Apoyaron el oído a la pared intentando saber qué pasaba en el exterior. No entendían muy bien lo que decían… o quizás no querían entender…

— No deben vivir. Tienen que desaparecer… Nos traerán problemas.

— Nunca haré eso. Ya sabíamos cuando los hicimos traer a lo que nos exponíamos. Ahora no los abandonaré a su suerte… y menos matarlos.

— Ya te convenceré. Yo no los quiero con nosotros. Nos complicarán la vida.

Desde el otro lado de la pared oyeron todo lo que decían y temblando de miedo hablaban entre ellos:

— Pero… ¿Qué pretenden hacer?

— ¿Es que no lo has oído bien? Pues clarito han hablado… Se quieren deshacer de nosotros.

— Yo estoy bien aquí. No les causaré problemas.

— Yo también. Nos alimentan a través de esa ventanita y tengo tu compañía.

— Sí… pero no pondrán tenernos escondidos siempre. Por eso nos quieren matar.

— No les he hecho nada… Ni siquiera quise que me trajesen.

— Yo tampoco ¿Por qué lo harían?

— Recuerdo aquel día en que decían que venían de una fiesta… y que habían bebido ¿Cuántas copas se tomarían?

— Yo también me acuerdo. Decían que estaban muy bebidos… Puede que si hubiesen estado serenos no nos hubiesen traído aquí.

— Escucha… calla… siguen hablando.

— A ver… ¿Quién se va a dar cuenta que nos deshacemos de ellos? Nadie sabe que los tenemos escondidos.

— Lo sé yo… Todos los días le doy el alimento y los siento a través de las paredes… Les he tomado cariño.

— Se te pasará pronto. Ni te enterarás… Un día que te haré dormir, vendrán a por ellos y desaparecerán para siempre.

— No… que he visto cómo esos salvajes a los que tú vas a contratar les harán sufrir. Sé que antes de sacarlos de donde están, los matarán de forma cruel.

— Eres cabezona… La culpa la tuvieron aquellas copas… Nunca debimos encontrarlos y menos dejarlos con nosotros.

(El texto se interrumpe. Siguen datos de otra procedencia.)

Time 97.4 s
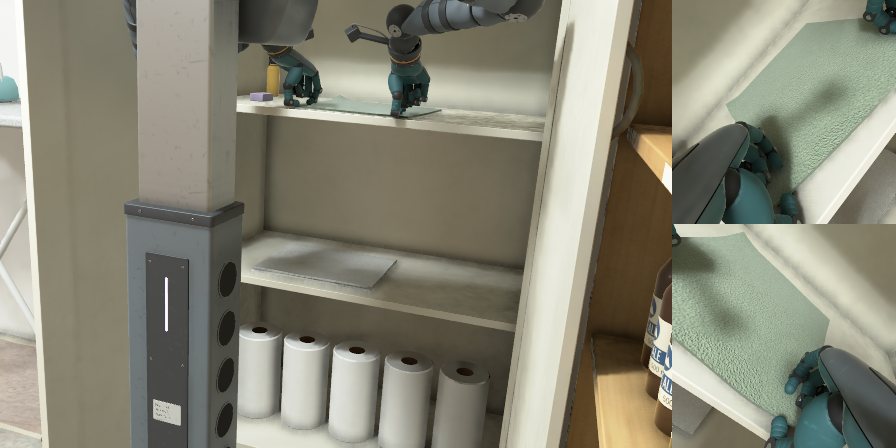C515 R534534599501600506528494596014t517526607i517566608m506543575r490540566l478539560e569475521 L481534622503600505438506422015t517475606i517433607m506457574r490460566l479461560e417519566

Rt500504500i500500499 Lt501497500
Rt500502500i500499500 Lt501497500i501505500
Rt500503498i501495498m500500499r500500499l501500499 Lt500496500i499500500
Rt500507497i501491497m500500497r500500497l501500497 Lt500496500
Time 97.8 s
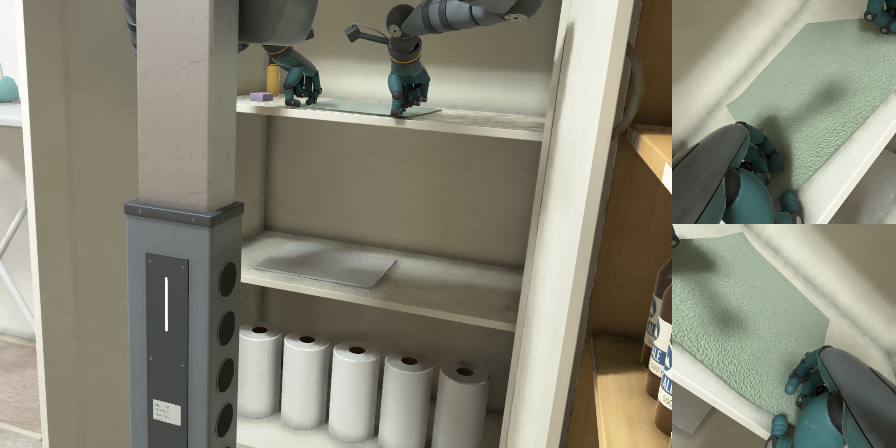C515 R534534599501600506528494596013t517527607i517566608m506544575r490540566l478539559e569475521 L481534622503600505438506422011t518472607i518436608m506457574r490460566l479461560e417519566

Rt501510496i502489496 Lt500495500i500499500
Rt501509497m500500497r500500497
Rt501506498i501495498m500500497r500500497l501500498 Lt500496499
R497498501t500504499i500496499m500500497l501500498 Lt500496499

Desde el primer momento debimos haberlos liquidados.

Desde dentro escuchaban aterrados lo que decían. Uno de ellos se puso a dar porrazos sobre la pared gritando:

— Por favor, déjanos vivir… Abandónanos en cualquier parte. Alguien nos recogerá. Nada diremos.

— Queremos vivir –decía el otro– déjanos salir…

Allá afuera seguían discutiendo:

— Se quedarán conmigo –decía ella– Cuando llegue el verano, entonces veremos la forma de deshacernos de ellos… Mientras, seguiré alimentándolos.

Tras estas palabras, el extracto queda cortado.